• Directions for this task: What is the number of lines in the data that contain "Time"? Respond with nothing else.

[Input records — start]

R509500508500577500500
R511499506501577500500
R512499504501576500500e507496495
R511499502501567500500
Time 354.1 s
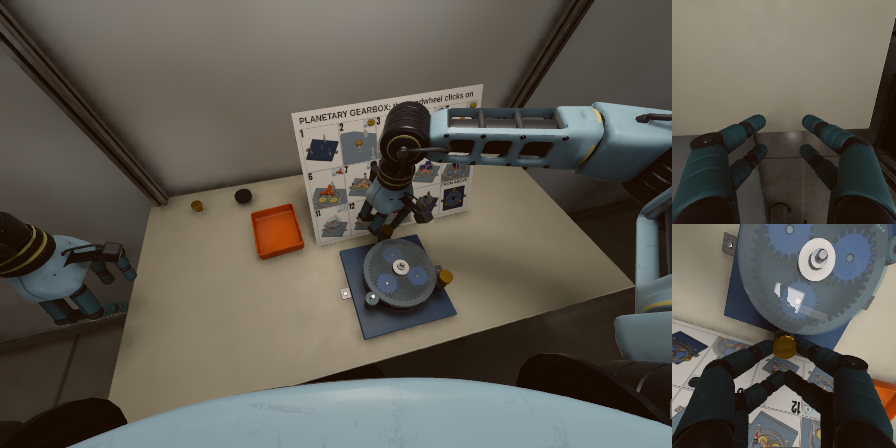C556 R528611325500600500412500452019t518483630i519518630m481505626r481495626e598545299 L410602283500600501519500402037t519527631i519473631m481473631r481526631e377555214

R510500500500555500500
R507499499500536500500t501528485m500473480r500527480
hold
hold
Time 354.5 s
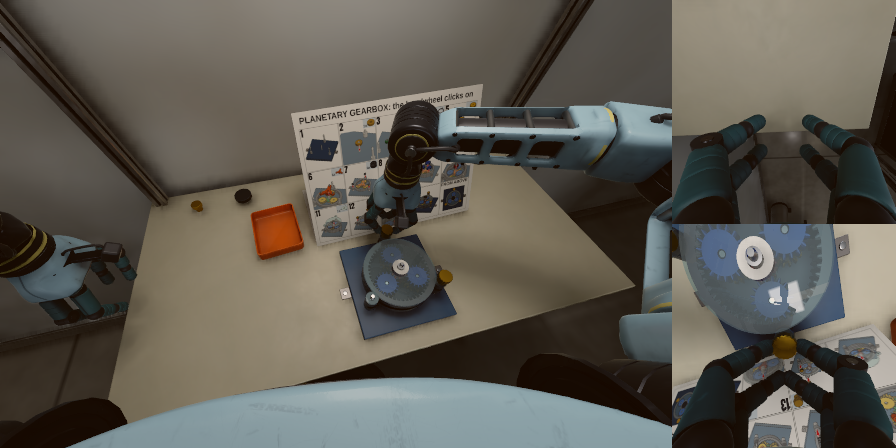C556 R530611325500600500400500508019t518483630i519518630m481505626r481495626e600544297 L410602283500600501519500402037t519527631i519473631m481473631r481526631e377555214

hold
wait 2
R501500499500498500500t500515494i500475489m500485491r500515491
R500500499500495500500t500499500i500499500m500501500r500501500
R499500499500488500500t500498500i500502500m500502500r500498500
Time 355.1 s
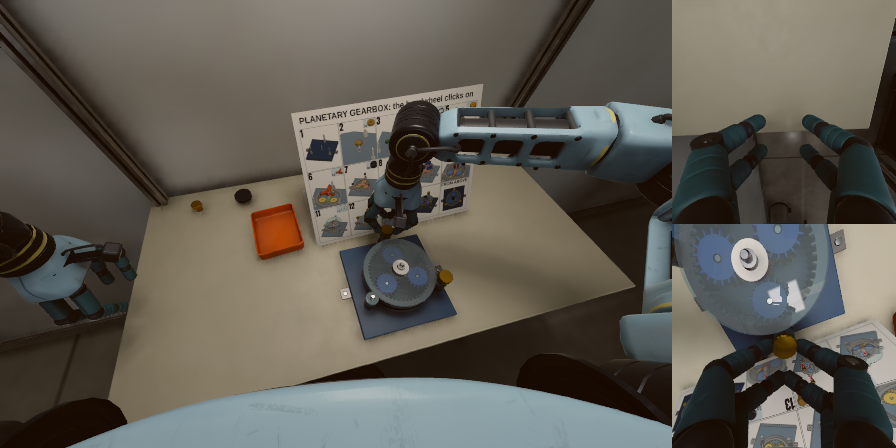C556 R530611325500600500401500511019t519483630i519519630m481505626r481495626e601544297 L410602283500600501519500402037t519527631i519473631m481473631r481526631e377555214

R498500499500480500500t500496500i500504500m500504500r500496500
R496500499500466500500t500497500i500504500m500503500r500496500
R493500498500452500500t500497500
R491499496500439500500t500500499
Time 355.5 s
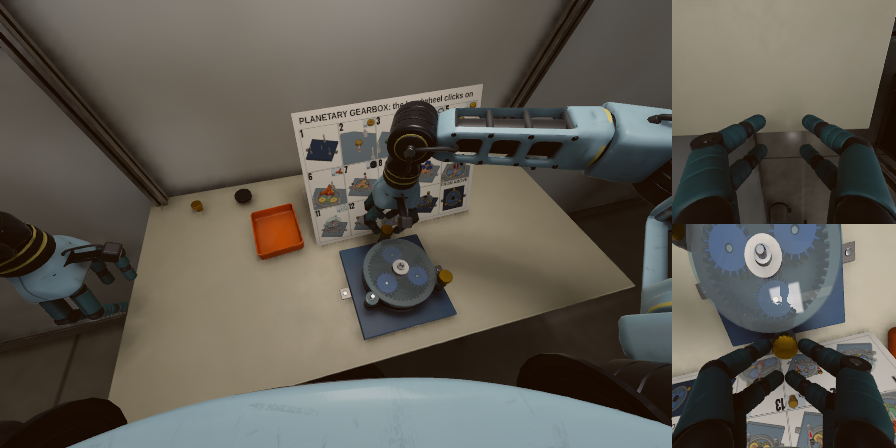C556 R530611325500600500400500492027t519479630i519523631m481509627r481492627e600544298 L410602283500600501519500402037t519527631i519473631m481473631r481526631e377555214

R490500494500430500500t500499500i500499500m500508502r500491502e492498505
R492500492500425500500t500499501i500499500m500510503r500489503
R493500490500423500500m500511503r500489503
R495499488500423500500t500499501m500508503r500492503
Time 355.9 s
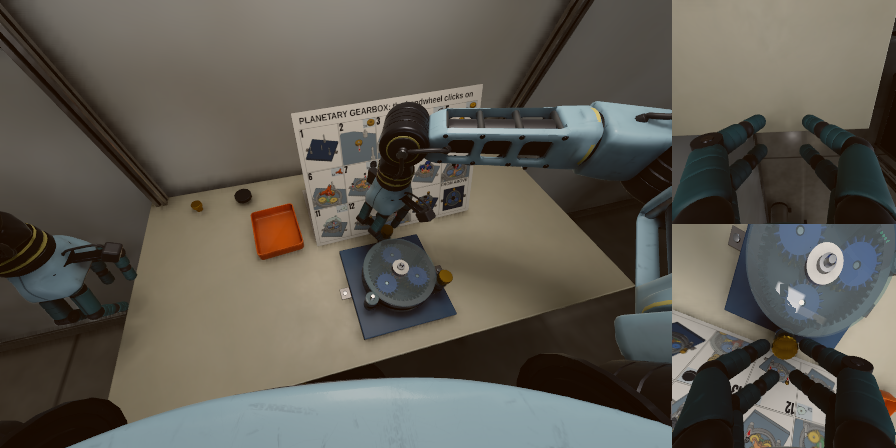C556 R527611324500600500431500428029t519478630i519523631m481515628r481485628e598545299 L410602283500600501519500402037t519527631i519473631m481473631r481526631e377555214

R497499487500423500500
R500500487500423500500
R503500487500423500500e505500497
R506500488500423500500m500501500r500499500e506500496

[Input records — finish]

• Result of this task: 5